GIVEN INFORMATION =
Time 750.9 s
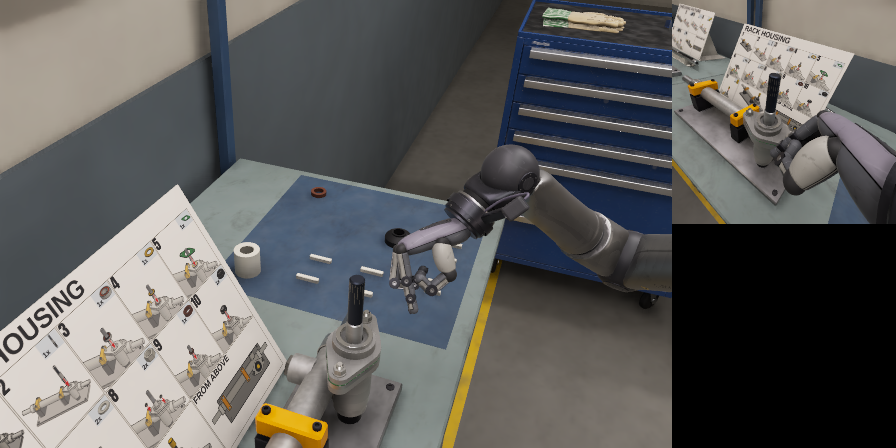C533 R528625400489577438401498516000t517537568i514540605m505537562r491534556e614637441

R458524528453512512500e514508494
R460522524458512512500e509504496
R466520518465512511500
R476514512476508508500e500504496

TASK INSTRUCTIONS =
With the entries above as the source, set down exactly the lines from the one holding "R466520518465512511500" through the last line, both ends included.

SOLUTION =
R466520518465512511500
R476514512476508508500e500504496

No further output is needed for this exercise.